If you mean "by default", that's certainly true if no other structure replaces them (anarchy), or if structures that don't enhance liberty replace them.

But the direction I'm arguing in my articles (and my forthcoming book) is that :

- Nation-states are being disrupted (and thus weakened) by external factors that are not the direct result of people seeking to weaken them.

- However, people aware of these structural changes may want to anticipate them in order to be better adapted to this new world, and possibly want to accelerate them in order to weaken nation-states so that they can more easily set up alternative systems.

- The main ways in which nation-states protect themselves against this disruption are 1) to try to restrict the mobility of their populations, particularly the wealthiest, 2) widespread surveillance made possible by the development of information technologies, 3) international cooperation that is often extremely inefficient and costly, directly or indirectly, for society (see https://disruptive-horizons.com/p/kyc-aml-destroying-world and https://disruptive-horizons.com/p/the-fatca-disaster for example).

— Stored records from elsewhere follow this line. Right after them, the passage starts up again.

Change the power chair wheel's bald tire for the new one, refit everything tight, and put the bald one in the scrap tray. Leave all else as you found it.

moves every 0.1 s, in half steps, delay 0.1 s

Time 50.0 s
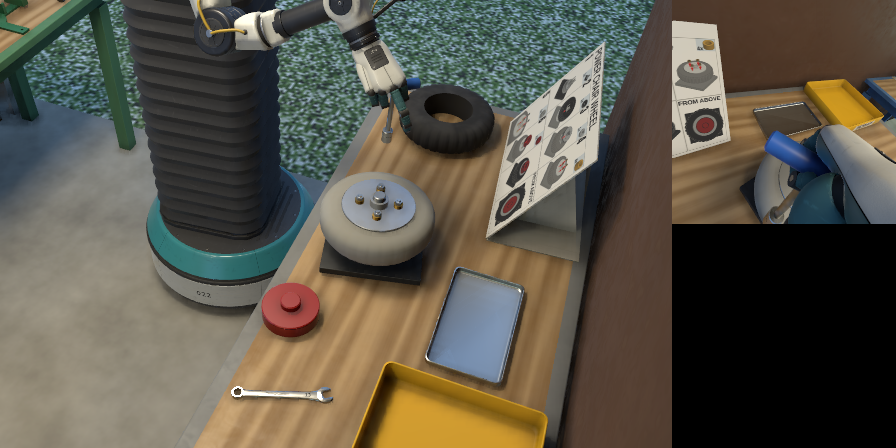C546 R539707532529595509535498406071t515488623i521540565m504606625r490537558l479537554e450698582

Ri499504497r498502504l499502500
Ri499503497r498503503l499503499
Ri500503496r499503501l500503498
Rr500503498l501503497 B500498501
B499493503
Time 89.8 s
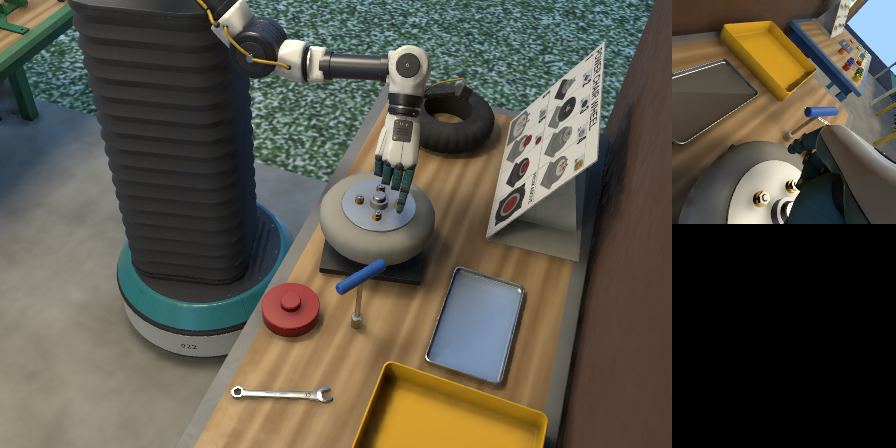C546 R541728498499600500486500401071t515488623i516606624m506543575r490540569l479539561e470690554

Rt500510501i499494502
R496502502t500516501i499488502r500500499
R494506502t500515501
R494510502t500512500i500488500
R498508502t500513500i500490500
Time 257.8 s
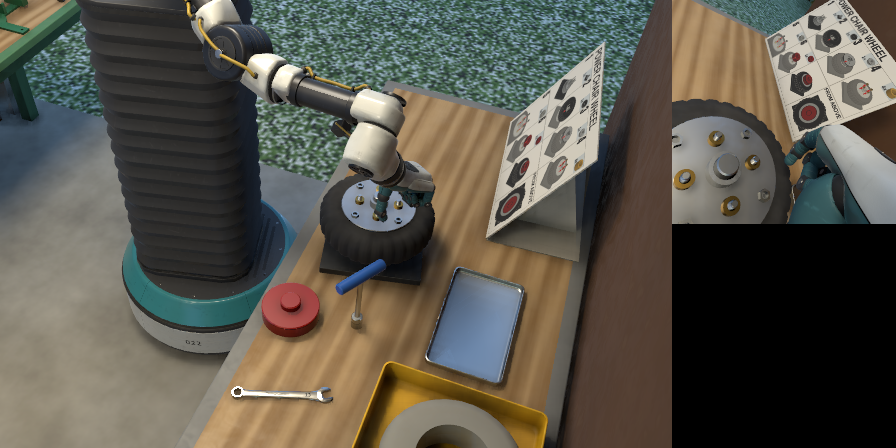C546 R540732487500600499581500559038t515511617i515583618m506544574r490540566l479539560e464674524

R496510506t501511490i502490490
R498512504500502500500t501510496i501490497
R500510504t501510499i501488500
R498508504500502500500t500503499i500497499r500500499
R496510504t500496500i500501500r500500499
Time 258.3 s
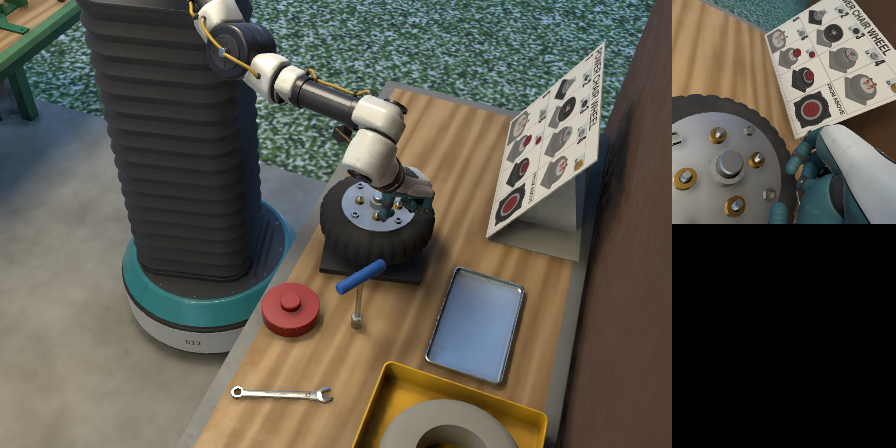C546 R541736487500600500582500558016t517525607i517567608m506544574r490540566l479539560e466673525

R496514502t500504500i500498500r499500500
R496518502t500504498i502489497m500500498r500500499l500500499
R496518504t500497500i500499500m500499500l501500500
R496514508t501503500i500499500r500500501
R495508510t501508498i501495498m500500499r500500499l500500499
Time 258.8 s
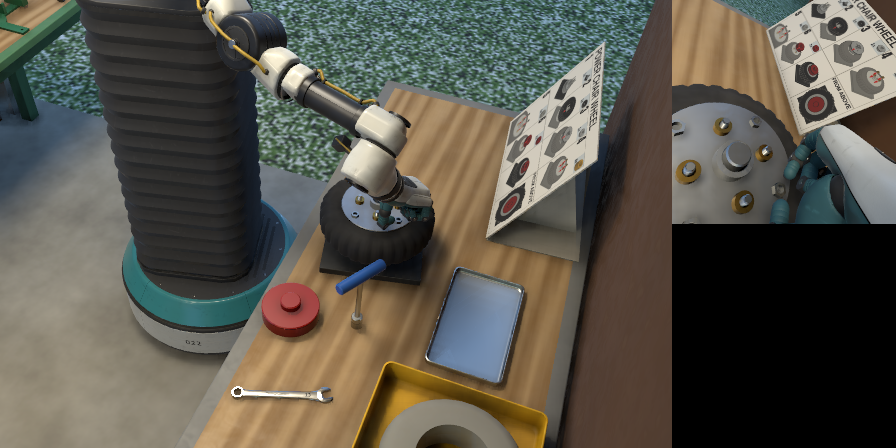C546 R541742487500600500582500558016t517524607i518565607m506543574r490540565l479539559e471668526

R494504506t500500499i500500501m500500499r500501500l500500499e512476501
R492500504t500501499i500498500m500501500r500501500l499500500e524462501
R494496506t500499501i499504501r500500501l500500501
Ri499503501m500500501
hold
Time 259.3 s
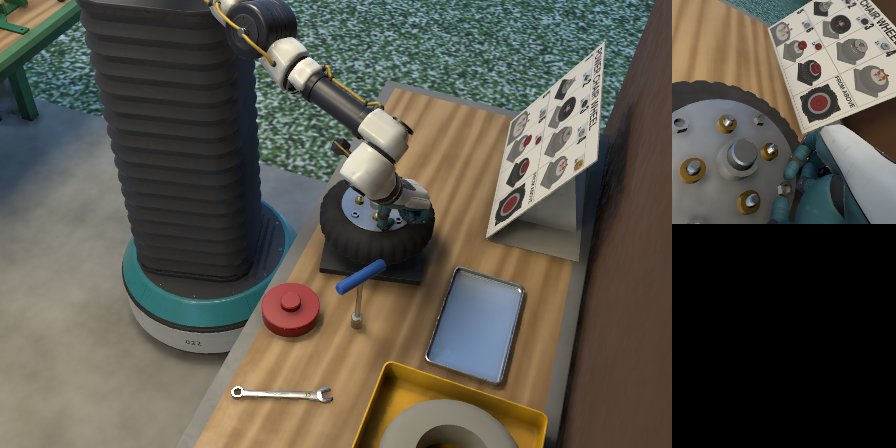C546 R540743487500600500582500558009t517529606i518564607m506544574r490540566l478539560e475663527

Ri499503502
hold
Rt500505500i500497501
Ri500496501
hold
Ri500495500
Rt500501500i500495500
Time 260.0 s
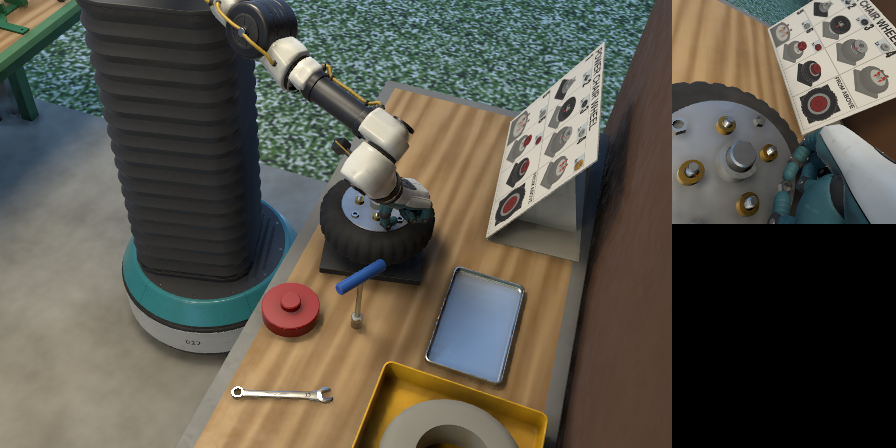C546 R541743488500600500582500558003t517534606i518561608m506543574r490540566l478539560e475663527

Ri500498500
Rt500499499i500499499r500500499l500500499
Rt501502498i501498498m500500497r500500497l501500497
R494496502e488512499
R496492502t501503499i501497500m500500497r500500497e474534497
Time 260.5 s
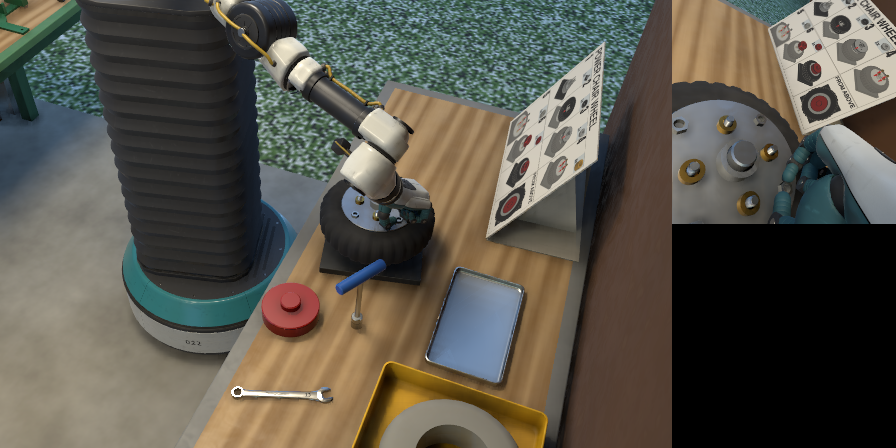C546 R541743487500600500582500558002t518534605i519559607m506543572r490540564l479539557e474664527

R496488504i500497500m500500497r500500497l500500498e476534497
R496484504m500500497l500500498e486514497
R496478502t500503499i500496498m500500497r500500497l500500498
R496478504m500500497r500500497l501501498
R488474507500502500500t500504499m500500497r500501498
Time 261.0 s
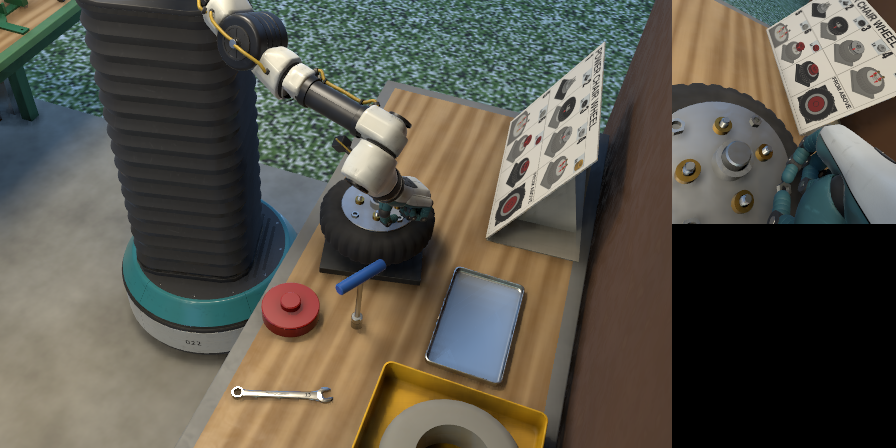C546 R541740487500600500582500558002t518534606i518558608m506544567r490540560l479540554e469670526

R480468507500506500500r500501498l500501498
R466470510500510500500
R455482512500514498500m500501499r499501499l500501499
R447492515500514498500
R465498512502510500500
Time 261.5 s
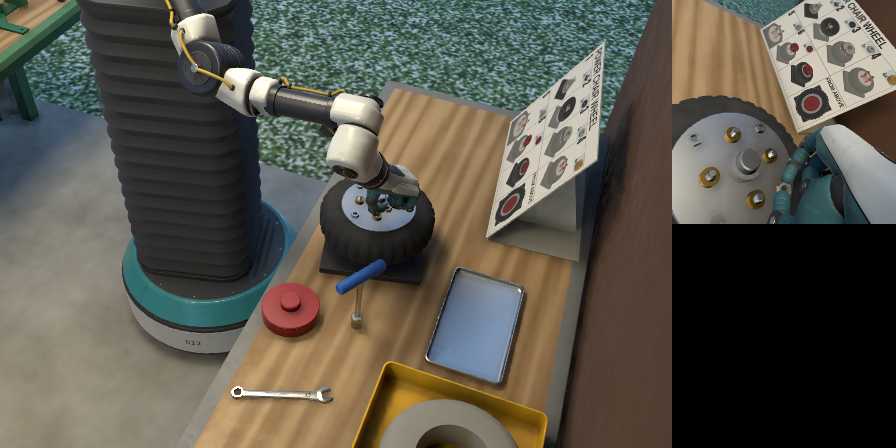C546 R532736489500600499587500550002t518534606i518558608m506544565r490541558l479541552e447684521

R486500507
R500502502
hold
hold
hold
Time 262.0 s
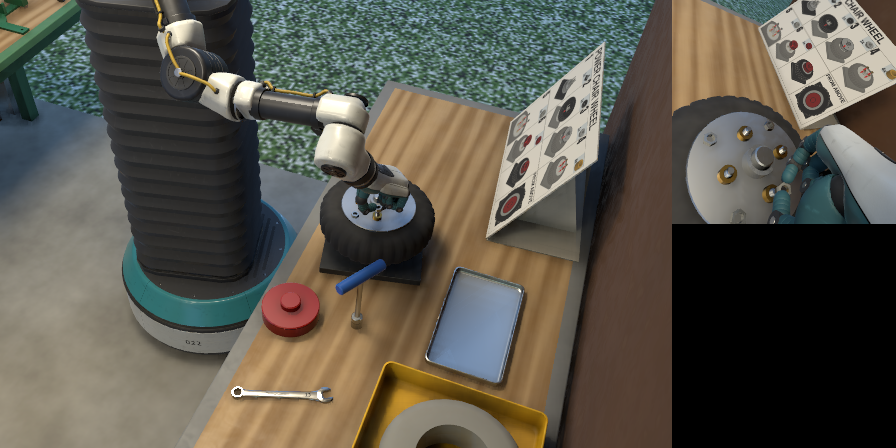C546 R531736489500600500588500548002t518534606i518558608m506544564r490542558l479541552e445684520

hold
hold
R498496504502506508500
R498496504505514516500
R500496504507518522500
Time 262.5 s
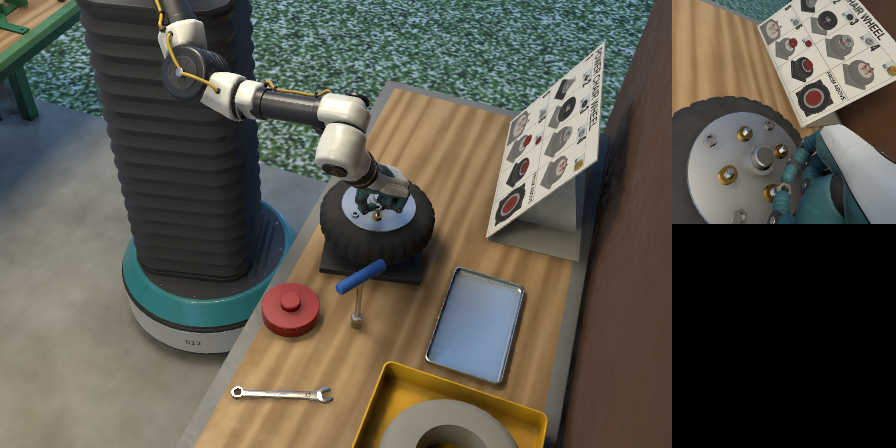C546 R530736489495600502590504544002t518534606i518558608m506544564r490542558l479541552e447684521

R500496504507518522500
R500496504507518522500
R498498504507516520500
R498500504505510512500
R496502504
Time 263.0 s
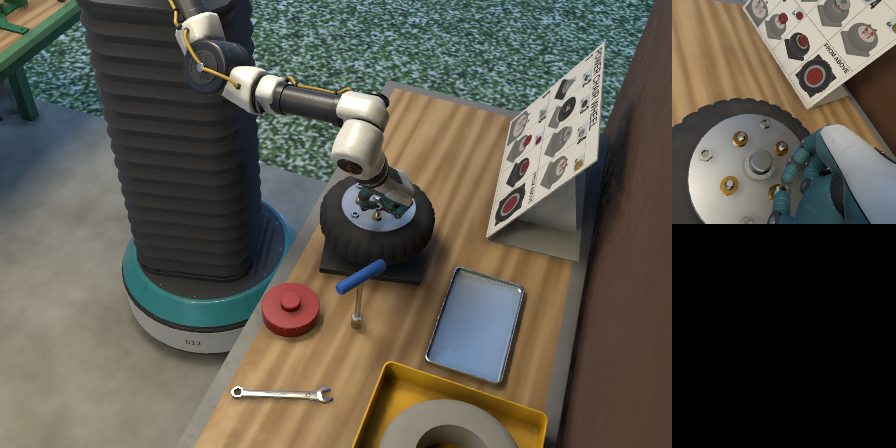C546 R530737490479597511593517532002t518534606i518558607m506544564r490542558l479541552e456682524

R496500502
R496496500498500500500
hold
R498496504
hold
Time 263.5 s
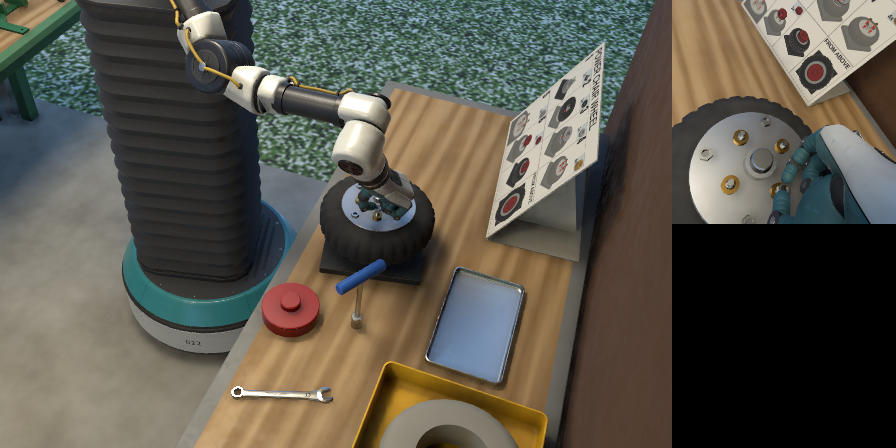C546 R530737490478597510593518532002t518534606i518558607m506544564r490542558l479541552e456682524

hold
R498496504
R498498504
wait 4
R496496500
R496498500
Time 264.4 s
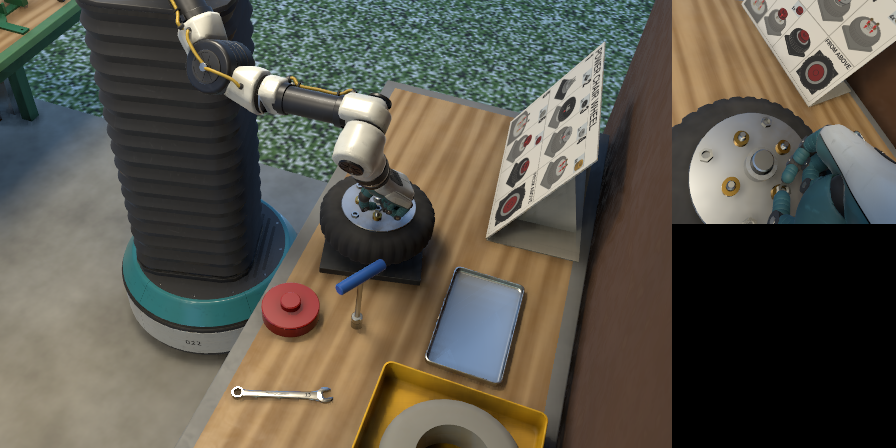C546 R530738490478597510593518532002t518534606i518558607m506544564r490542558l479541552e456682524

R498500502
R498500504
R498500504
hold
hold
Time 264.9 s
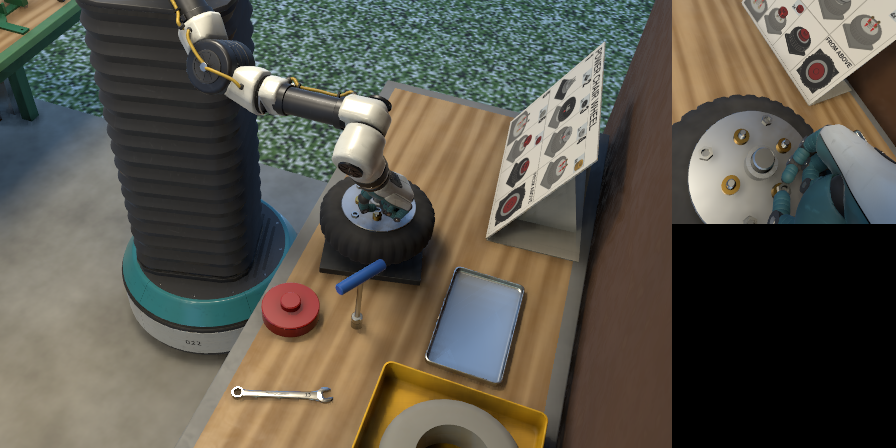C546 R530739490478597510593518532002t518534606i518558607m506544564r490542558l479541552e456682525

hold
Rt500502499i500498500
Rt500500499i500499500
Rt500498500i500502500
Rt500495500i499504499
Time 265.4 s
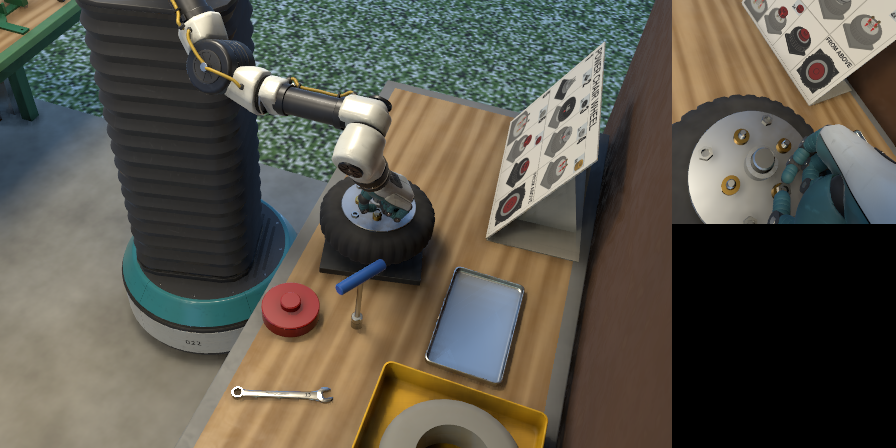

- At best, these means severely restrict individual freedoms, and at worst (and often) corrupt the principles on which democracies were built. And for dictatorships, it just gives them powers they could only have dreamed of until now.

- So if "Weakening the nation-state is thus not synonymous with promoting liberty" is true, we can also say that "strengthening (or maintaining the current trajectory of) the nation-state is thus also not synonymous with promoting liberty".

We therefore need counterweight to these worrying trends, which for me are basically :

- For those working exclusively on the Internet, take advantage of the immense geographical freedom to choose freely in a market of jurisdictions fighting to attract you with the best possible conditions. This keeps states in check by preventing them from setting overly draconian living conditions (see https://disruptive-horizons.com/p/digital-nomadism-disrupting-nation-states).

- Promote massive, decentralized, international projects that have a proven track record of success against governments (see https://disruptive-horizons.com/p/internet-makes-governments-impotant-bottlenecks).

- Promote the widespread use of end-to-end encryption, which represents a real inversion of the balance of power between attack and defense, and of the tools that use it.

- Try to set up dozens of new jurisdictions, Free Cities, Network States and the like, which will be in friendly competition with each other and with classic nation-states, to offer the best possible living conditions. This will give a significant boost to innovation, hopefully leading to new models of governance that are both 1) more efficient than the current ones and 2) more respectful of fundamental freedoms than classic democratic nation-states.